Then you sort of dive back into what you’re spending in R&D. And is it creating
assets which is going to scale you on a multi horizon? Or are you spending
money, which is not giving you results? So, to me, it’s about really getting the
unit economics right. And then if you say, look, I need to spend a few more
million on product because I need to build a one time lift, whether it’s a cloud
offering or scale up the platform, that’s intelligent investment. Versus people
who look at the headlines, wow, we’re growing fast and it’s okay to not be
profitable. So that’s a big learning. In other words, if you make the physics of
the software business have the right unit economics in terms of all the metrics
I mentioned, then you’re really building a highly profitable business. Early on,
you might be investing in R&D or you may be investing in building a go to market
team, but on a two, three horizon, all the metrics are going to go up and to the
right. So, you’ll have a rule of 50, rule of 60 software business, gross
margins, high 70s, all the retention metrics are fantastic, and most
importantly, sales efficiency really starts to pick up. And that’s when you just
scale for forever, assuming your TAM is there and you’re continuously
differentiating against your competition.

Alex Bridgeman: So it sounds like a unprofitable but growing software business,
it sounds like it’s a matter of discipline around investing and setting a high
enough hurdle rate that a given project is going to pay off in a good time
frame. Am I hearing that correctly? Or is that, am I interpreting and
understanding that correctly?

Mahesh Rajasekharan: Yes, I think when somebody is not profitable, they should
ask a hard question, why? And if it is because, look, all the unit economics are
great, but I’m building this great product, which is going to create so much
ARR, then fine. Then you’re very clear on it. You’ve got product investment
objectives. You’ve got a clear roadmap, and you’re proving it out. As
capabilities come up, you should see clear metrics that you’re signing up more
customers. They’re paying you more average selling price and your win rates
improve and your sales cycle shrink because you’ve got a great product. If those
things are not tracking, you should really ask the question, why are you putting
money into product. Similarly, in go to market, people will- which is much
faster, by the way, because usually most investments in sale and go to market
typically yield results in year one, it may not be in the same quarter, but in
two quarters out, whether you’re building a world class lead generation
organization or a sales organization, you will see the results much faster than
product. Product might have a one year lag, usually. So what I’m saying is you
need to be very, very precise on where that lack of profitability is happening
and it has to be investment and the investment should have leading indicators,
why you’re investing, and you should have the proof points as the investment is
happening and not just tell your board that you’re just building a product and
it’ll come out in two years and it’ll do something magical. No. You’re having
modules being built along the way, you’re selling. The true proof is in getting
customers. The true proof in what you’re doing is in getting customers. That’s
how you build brand. They inform you to make your product evolve correctly. So
staying in this unprofitable realm for too long is a misnomer. A lot of people
think early on, I’m going to just invest for future growth. And if you don’t, if
you’re not very, very smart and very, very focused on it with clear metrics,
investment metrics, profitability becomes elusive. And I’ve seen this movie play
out in many, many, many companies, and my strong advice to a lot of CEOs who are
hearing this podcast is really focus on the unit economics and make sure you
know what is investment, and everything else should be world class. And one area
of investing could be sales, could be marketing, could be product, have clear
investment metrics that you’re meeting along the way.
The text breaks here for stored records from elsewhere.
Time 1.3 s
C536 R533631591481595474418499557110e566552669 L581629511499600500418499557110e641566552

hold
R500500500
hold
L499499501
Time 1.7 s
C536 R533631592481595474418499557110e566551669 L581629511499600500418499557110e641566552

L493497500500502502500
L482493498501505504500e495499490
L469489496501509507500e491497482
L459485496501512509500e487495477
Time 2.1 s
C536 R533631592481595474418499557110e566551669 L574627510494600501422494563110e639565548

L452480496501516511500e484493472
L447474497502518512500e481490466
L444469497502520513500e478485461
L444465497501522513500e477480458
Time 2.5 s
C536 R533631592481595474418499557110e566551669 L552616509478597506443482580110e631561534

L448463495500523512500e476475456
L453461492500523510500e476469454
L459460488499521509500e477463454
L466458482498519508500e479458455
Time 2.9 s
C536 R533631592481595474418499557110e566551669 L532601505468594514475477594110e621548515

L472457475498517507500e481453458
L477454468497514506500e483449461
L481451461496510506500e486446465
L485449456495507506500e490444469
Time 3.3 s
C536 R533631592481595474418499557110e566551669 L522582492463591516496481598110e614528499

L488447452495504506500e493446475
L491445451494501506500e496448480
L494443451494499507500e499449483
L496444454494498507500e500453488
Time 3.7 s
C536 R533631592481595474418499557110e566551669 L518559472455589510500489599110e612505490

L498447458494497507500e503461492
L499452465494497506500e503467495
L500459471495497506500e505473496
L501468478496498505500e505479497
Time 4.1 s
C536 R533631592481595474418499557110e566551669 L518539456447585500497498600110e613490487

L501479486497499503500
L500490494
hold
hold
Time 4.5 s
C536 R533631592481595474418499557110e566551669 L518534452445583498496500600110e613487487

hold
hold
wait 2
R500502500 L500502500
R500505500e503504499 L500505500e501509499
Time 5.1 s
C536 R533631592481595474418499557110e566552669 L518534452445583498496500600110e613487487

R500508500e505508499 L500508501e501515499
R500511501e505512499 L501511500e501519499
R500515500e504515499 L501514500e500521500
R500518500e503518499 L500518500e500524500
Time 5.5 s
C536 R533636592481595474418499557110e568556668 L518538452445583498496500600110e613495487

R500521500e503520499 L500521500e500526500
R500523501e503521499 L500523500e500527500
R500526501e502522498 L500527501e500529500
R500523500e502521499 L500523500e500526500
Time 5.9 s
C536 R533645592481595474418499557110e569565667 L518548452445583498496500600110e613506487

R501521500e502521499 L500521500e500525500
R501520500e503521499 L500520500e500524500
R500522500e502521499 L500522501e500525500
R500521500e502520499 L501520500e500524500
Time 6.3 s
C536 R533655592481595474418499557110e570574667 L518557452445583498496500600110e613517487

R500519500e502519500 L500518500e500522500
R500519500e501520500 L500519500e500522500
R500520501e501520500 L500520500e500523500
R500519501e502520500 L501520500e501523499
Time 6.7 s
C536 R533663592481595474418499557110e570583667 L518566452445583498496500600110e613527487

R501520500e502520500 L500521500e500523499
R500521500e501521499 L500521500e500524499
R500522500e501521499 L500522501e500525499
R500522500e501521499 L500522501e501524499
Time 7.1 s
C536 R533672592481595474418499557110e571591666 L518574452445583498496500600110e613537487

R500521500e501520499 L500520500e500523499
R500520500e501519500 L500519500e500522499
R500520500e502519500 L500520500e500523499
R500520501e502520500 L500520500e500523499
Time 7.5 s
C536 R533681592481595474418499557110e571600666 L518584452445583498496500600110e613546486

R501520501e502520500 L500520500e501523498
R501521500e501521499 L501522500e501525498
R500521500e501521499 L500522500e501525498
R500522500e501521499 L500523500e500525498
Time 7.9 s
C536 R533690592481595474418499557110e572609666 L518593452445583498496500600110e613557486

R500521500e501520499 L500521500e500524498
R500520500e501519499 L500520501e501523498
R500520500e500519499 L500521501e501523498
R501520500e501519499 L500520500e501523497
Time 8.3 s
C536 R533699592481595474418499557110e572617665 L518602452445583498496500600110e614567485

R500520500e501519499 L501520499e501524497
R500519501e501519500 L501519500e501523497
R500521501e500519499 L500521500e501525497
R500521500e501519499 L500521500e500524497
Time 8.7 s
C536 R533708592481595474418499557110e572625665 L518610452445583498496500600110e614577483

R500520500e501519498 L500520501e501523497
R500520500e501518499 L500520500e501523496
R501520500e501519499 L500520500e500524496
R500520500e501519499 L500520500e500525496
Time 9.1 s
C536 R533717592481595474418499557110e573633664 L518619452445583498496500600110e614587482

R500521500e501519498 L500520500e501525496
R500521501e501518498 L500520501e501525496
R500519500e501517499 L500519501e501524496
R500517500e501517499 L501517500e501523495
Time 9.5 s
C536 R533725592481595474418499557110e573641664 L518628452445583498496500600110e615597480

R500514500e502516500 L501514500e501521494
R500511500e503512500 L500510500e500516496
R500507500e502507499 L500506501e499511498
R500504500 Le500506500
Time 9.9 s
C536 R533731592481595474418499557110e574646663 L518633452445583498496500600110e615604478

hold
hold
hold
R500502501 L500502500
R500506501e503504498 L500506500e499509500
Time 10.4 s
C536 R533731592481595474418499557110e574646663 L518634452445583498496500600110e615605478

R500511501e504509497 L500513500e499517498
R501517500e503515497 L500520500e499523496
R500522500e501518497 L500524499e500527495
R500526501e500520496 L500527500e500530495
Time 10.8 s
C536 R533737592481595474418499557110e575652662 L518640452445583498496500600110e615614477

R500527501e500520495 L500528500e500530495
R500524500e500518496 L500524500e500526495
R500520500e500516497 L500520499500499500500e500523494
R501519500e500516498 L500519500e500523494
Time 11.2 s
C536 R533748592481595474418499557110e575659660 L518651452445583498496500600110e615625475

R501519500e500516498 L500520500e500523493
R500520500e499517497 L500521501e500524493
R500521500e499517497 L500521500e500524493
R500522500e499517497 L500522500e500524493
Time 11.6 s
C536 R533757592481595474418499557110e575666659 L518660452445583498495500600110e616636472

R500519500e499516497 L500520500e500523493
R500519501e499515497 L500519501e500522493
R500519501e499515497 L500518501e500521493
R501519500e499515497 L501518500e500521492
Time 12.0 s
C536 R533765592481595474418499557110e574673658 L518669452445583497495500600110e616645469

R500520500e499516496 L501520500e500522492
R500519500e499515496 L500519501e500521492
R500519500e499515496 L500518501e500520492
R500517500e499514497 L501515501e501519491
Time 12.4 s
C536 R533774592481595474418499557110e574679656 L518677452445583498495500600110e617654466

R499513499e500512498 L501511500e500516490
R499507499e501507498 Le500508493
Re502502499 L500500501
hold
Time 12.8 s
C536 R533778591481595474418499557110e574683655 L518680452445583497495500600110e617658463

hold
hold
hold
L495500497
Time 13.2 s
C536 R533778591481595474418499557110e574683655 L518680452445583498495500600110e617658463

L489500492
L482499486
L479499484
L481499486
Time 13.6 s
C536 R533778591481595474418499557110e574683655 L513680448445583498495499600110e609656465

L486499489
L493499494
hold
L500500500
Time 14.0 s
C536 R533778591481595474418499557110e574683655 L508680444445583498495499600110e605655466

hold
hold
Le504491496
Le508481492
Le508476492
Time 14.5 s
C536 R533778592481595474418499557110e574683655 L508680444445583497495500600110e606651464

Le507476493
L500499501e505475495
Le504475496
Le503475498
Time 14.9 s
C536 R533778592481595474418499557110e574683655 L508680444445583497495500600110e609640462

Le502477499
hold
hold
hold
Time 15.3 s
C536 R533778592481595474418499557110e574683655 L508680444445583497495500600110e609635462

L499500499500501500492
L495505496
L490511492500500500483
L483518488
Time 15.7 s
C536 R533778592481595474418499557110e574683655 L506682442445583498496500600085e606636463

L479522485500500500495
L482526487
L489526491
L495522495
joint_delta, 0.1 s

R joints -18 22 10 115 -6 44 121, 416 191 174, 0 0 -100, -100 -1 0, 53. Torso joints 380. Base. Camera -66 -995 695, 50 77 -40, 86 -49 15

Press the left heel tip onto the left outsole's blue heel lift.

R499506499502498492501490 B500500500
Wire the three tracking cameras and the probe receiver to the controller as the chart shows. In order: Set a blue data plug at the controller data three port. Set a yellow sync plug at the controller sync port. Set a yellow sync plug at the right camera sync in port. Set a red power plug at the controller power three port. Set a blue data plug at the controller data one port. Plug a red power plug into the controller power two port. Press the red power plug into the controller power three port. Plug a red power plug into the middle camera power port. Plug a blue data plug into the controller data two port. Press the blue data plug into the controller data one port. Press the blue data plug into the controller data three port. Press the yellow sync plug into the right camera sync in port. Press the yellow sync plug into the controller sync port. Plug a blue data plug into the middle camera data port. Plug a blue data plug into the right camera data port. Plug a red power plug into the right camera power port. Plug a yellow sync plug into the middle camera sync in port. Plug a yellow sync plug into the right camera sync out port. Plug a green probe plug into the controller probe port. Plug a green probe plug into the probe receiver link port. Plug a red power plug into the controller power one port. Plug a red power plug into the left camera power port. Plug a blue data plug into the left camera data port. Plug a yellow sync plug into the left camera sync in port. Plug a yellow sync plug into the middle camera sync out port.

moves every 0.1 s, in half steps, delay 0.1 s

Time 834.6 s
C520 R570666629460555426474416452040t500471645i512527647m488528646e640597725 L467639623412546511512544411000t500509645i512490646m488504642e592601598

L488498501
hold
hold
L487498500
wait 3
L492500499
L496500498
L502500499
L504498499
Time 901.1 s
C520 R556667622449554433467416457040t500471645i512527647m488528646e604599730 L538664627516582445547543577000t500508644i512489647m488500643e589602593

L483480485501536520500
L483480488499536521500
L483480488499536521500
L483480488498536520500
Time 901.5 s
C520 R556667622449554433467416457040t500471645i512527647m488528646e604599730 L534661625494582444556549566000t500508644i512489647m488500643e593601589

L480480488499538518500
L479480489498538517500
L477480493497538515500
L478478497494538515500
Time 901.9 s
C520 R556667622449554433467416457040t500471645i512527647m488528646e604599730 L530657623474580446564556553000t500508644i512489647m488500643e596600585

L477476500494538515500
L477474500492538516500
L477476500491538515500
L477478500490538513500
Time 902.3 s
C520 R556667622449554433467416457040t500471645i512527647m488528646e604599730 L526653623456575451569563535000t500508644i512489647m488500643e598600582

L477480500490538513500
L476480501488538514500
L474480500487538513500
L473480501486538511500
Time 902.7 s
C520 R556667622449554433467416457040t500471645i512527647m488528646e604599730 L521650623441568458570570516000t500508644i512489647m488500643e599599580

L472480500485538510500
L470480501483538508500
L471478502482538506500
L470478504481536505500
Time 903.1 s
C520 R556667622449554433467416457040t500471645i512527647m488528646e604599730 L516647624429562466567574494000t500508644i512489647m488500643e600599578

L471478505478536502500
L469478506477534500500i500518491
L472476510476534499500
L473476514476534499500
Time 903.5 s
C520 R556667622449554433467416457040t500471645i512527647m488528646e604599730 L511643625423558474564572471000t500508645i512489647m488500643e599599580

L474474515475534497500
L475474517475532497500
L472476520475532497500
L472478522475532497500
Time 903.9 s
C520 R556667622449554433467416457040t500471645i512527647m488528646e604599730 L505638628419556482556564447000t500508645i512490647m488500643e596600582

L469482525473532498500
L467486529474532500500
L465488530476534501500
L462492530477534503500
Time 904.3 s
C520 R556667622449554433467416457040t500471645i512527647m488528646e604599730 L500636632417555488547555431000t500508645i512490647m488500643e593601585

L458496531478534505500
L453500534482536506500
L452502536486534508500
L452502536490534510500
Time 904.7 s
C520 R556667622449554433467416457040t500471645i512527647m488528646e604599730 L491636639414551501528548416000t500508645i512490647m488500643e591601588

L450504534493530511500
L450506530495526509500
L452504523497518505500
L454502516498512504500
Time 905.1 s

Alex Bridgeman: You say you’ve seen this movie play out several times where
software companies have this elusive desire to become profitable and mentioned
that, at Cleo, you have best in class teams and track a ton of different KPIs to
make sure you’re on the right track. When you look at a company that hasn’t
achieved those things, is there any root cause or common cause or theme that
you’ve identified for why those companies don’t manage to become profitable
eventually?

Mahesh Rajasekharan: I think the biggest challenge I see with a lot of smaller
companies is they basically don’t have a very clear set of metrics by which-
they need to have a clear north star, what they’re going after, and break it
down in terms of clear metrics that can be tracked at the department level and
the company level. And I think that’s where we see a lot of misalignment, where
product is working on something and the sales doesn’t know how to position it
proactively and get customers, but you don’t have to wait for every single bit
and bytes to be built. You want to get early customers who are going to teach
you. And so those metrics have to be aligned between what kind of positioning
you’re doing to get leads, what you’re doing during a sales cycle to close the
business, and what capabilities are depending on to deliver. And after you
delivered, how do you make sure the customer is successful, they’re going to
stay, and what add-ons you can give them. It could be more transactions. It
could be more use cases, could be an additional add on module. I think, to me,
the challenge you see with a lot of the smaller companies is they don’t have the
discipline of having a clear metrics and accountability structure. And one of
the things we did early on in Cleo was we had this one page plan. In one page,
we really summarized the North Star of the business, where we want to be, then
we had our five year goals, three year goals, one year goal, and quarterly
goals. And we had the name of the executive and initial in the quarterly
objectives. And we clearly had, we tracked how we performed last quarter and
what are the goals for the next quarter. And that just drove tremendous
alignment, including finding out something is not working. So that’s how you get
efficiency. Not only because you’re getting things done. Sometimes there are
some of the things you’re trying to clear that don’t work. And we have the
mechanism to find out very quickly it’s not working, fail fast, and then you do
something else, then you pivot away.

Alex Bridgeman: Do you have an example top of mind for a project that didn’t
work, but tracking certain metrics, you were able to identify that it wasn’t
going to work eventually? Because I could see that if you had a project that
maybe wasn’t working initially, but you could still have hope that it was
eventually going to work, and so you might keep going longer than you might want
to. What’s an example of a project where you can find out faster?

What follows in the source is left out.